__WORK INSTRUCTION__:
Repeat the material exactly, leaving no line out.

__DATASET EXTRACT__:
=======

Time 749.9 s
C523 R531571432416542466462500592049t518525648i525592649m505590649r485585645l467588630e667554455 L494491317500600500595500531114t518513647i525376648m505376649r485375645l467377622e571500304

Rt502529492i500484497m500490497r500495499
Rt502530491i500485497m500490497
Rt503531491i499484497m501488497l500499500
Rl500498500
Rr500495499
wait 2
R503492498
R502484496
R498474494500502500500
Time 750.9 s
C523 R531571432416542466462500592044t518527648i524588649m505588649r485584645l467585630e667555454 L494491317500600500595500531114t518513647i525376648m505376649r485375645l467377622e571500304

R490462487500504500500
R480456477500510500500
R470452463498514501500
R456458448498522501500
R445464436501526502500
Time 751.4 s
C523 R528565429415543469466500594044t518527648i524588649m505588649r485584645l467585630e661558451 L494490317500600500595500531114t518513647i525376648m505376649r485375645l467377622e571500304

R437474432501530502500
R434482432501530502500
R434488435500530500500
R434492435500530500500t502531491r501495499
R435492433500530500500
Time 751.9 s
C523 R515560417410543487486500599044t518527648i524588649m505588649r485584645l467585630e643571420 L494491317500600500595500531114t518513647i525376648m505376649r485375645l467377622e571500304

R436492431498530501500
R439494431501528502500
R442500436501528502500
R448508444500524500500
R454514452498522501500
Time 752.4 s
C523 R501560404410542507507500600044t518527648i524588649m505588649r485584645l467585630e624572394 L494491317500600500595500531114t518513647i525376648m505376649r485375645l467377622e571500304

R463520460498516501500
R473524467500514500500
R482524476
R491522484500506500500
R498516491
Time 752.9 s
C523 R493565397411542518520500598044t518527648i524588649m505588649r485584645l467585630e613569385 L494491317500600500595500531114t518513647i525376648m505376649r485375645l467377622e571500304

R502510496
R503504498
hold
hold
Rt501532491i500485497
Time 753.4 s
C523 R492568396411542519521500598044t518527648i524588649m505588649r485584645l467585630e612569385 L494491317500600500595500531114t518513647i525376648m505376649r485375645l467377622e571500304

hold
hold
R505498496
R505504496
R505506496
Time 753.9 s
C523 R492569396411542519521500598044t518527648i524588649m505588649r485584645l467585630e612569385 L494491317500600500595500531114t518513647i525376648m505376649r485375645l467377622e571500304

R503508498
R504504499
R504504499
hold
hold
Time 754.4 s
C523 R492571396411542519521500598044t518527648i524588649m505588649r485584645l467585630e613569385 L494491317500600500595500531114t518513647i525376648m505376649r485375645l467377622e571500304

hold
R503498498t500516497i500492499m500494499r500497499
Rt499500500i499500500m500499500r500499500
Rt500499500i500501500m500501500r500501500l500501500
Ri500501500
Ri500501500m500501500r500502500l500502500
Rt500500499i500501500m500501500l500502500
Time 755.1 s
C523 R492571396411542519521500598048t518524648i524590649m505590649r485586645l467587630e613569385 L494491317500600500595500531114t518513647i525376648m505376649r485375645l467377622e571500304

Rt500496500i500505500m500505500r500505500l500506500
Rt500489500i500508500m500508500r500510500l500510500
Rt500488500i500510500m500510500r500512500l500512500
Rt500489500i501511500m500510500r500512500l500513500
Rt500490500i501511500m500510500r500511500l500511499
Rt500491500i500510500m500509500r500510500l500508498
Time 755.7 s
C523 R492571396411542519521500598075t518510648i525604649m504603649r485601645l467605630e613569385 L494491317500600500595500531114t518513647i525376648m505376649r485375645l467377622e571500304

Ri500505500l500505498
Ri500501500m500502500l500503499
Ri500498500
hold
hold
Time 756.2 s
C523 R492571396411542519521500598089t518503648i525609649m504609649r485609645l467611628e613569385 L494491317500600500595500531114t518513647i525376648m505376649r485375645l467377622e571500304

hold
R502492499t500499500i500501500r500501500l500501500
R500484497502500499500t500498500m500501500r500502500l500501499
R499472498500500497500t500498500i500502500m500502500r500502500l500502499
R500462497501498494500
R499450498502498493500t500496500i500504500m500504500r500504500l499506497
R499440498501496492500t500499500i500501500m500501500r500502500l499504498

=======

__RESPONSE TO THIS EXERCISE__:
Time 749.9 s
C523 R531571432416542466462500592049t518525648i525592649m505590649r485585645l467588630e667554455 L494491317500600500595500531114t518513647i525376648m505376649r485375645l467377622e571500304

Rt502529492i500484497m500490497r500495499
Rt502530491i500485497m500490497
Rt503531491i499484497m501488497l500499500
Rl500498500
Rr500495499
wait 2
R503492498
R502484496
R498474494500502500500
Time 750.9 s
C523 R531571432416542466462500592044t518527648i524588649m505588649r485584645l467585630e667555454 L494491317500600500595500531114t518513647i525376648m505376649r485375645l467377622e571500304

R490462487500504500500
R480456477500510500500
R470452463498514501500
R456458448498522501500
R445464436501526502500
Time 751.4 s
C523 R528565429415543469466500594044t518527648i524588649m505588649r485584645l467585630e661558451 L494490317500600500595500531114t518513647i525376648m505376649r485375645l467377622e571500304

R437474432501530502500
R434482432501530502500
R434488435500530500500
R434492435500530500500t502531491r501495499
R435492433500530500500
Time 751.9 s
C523 R515560417410543487486500599044t518527648i524588649m505588649r485584645l467585630e643571420 L494491317500600500595500531114t518513647i525376648m505376649r485375645l467377622e571500304

R436492431498530501500
R439494431501528502500
R442500436501528502500
R448508444500524500500
R454514452498522501500
Time 752.4 s
C523 R501560404410542507507500600044t518527648i524588649m505588649r485584645l467585630e624572394 L494491317500600500595500531114t518513647i525376648m505376649r485375645l467377622e571500304

R463520460498516501500
R473524467500514500500
R482524476
R491522484500506500500
R498516491
Time 752.9 s
C523 R493565397411542518520500598044t518527648i524588649m505588649r485584645l467585630e613569385 L494491317500600500595500531114t518513647i525376648m505376649r485375645l467377622e571500304

R502510496
R503504498
hold
hold
Rt501532491i500485497
Time 753.4 s
C523 R492568396411542519521500598044t518527648i524588649m505588649r485584645l467585630e612569385 L494491317500600500595500531114t518513647i525376648m505376649r485375645l467377622e571500304

hold
hold
R505498496
R505504496
R505506496
Time 753.9 s
C523 R492569396411542519521500598044t518527648i524588649m505588649r485584645l467585630e612569385 L494491317500600500595500531114t518513647i525376648m505376649r485375645l467377622e571500304

R503508498
R504504499
R504504499
hold
hold
Time 754.4 s
C523 R492571396411542519521500598044t518527648i524588649m505588649r485584645l467585630e613569385 L494491317500600500595500531114t518513647i525376648m505376649r485375645l467377622e571500304

hold
R503498498t500516497i500492499m500494499r500497499
Rt499500500i499500500m500499500r500499500
Rt500499500i500501500m500501500r500501500l500501500
Ri500501500
Ri500501500m500501500r500502500l500502500
Rt500500499i500501500m500501500l500502500
Time 755.1 s
C523 R492571396411542519521500598048t518524648i524590649m505590649r485586645l467587630e613569385 L494491317500600500595500531114t518513647i525376648m505376649r485375645l467377622e571500304

Rt500496500i500505500m500505500r500505500l500506500
Rt500489500i500508500m500508500r500510500l500510500
Rt500488500i500510500m500510500r500512500l500512500
Rt500489500i501511500m500510500r500512500l500513500
Rt500490500i501511500m500510500r500511500l500511499
Rt500491500i500510500m500509500r500510500l500508498
Time 755.7 s
C523 R492571396411542519521500598075t518510648i525604649m504603649r485601645l467605630e613569385 L494491317500600500595500531114t518513647i525376648m505376649r485375645l467377622e571500304

Ri500505500l500505498
Ri500501500m500502500l500503499
Ri500498500
hold
hold
Time 756.2 s
C523 R492571396411542519521500598089t518503648i525609649m504609649r485609645l467611628e613569385 L494491317500600500595500531114t518513647i525376648m505376649r485375645l467377622e571500304

hold
R502492499t500499500i500501500r500501500l500501500
R500484497502500499500t500498500m500501500r500502500l500501499
R499472498500500497500t500498500i500502500m500502500r500502500l500502499
R500462497501498494500
R499450498502498493500t500496500i500504500m500504500r500504500l499506497
R499440498501496492500t500499500i500501500m500501500r500502500l499504498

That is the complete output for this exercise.